Sunday, April 24, 2016

I Don't do Passover



              I don't do passover, or indeed any other Jewish holidays. I can remember a few passive passovers of my youth, nothing special and not very festive. I wasn't even bar mitzvahed   and for years I kept it a deep dark secret, too ashamed to admit it. Finally as a young adult I came out to my oldest childhood friend who of course knew this all along since we had studied for that day together with an old Rabbi who lived in our Brooklyn neighborhood and by the time i told him he had converted to Catholicism and could care less .
                 On holidays including Thanksgiving instead of going to the synagogue or having a  family Thanksgiving dinner me and my mother would drive into the city specifically with Times Sq on our radar and minds to take in some movies and dinner. Dinner was usually at our favorite place Hector’s  that great Formica covered cafeteria where the water fountains gave out with seltzer instead of just water. The place was located right under the Camel’s smoking man sign and the old Hotel Claridge where a second or  third cousin had his dental practice.
                     In our red and white 1957 gorgeous Pontiac we would go driving down to 4th ave passing through downtown Brooklyn and the beautiful  Brooklyn Paramount on our way to cross that great bridge and then along the Bowery till we reached Times Sq. and all those movie theatres. What to see was our hard choice of the day. On that particular Thanksgiving  of 1958 We decided on “Party Girl” at the Loew’s State probably because it was a crime drama and the ticket prices at the State were low, children 50 cents at all times. The film starred an aging Robert Taylor who was no longer pretty and pretty much on the way out, and Cyd Charisse who also didn’t do much for either of us. Doris Day she wasn’t. Of course we had no idea who the director Nicholas Ray was, and the film’s cult following was quite a few years away.
               We didn’t care for it, and our movie viewing was not satiated, so on that cool November evening we made a dash across the street to the Victoria to see “I Want To Live.” We thought about seeing “Separate Tables” at the Astor, the large beautiful billboard with portraits of the stars pulled us in and both Burt Lancaster and Rita Hayworth two favorites of both of ours were in it, but it looked dry and we wanted wet.
                          The last showing of “I Want To Live” was just starting and we no doubt got stares because I was probably the only 10 year old in the audience. The film seared my young brain and everything else that could possibly be seared.  My mother favored tough and independent actresses like Barbara Stanwyck, Bette Davis and Susan Hayward who by all accounts was giving the performance of the year and her career as Barbara Graham who was allegedly part of a burglar murder spree in the early 50’s and was found guilty of murder and  put to death in the California gas chamber. Not exactly the kind of film a mother would take her 10 year old son to see, but my mom was advanced in her movie and mothering ways and always said if she wanted to see a movie then I could see it also.

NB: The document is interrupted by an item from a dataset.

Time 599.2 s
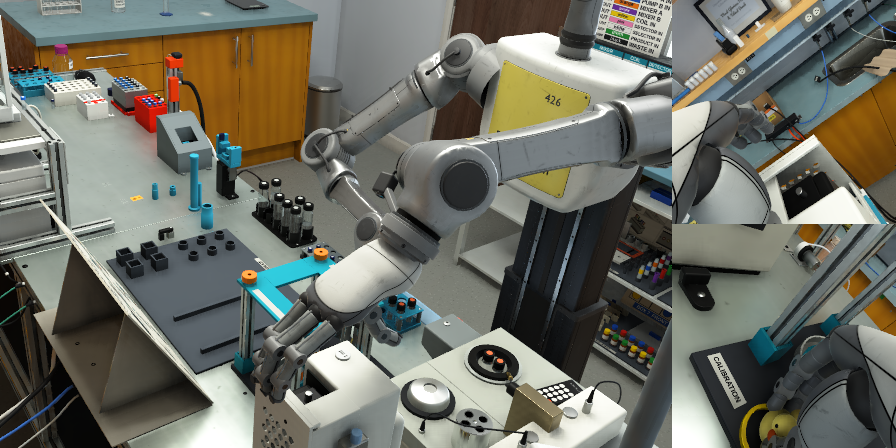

                       We had just seen Vertigo in the Spring and loved it, and I had also seen “Night of The Hunter”  and “Sweet Smell Of Success” both of which shook me up,  haunting and staying with me for my entire youth. But nothing prepared me for what was screening across the shabby Victoria’s screen.  Hayward was brash and brassy, a troubled soul who had tried to kill herself in the early 50’s and was always strikingly good-looking, a Brooklyn born babe who sometimes gave over the top performances and we both loved her. I had never seen a film like “I Want To Live.” It was almost a documentary, grimy and gray with lurid touches throughout and with a Jazz soundtrack pounding in our ears.   It gave us pins and needles. Even at 10 I could recognize a downer and this film was one big down trip. It depressed me, and even at that young age I knew all about being depressed. This kind of film acting is dead and gone and would probably be laughed at or ignored today, and on my most recent viewing of the film a few weeks ago I could see why.  Hayward’s performance at times is so high pitched I’m surprised that the dogs of my hood didn’t coming bounding, barking  and pounding at my door. And then there was her suit, earrings and open toe heels that she wears in the final part of the film on her way to be gassed that no doubt caused me to be sexually attracted to women who wore open toe shoes from that day on. 
                However the film and Hayward are still compelling and pulled me in all over again. The texture and images of the film are like broken glass on a wet floor and the last half hour or so of the film is gut retching and somber and contains the best acting that Hayward does in the movie and no doubt was a big reason why she won the Oscar that year.  When the film was over, the lights came up and the audience was silent including me and my mom as we made our way out of the cigarette smoke filled theatre into the cool neon lit air of the Sq. and made our way back to Brooklyn on that Thanksgiving night so many years ago.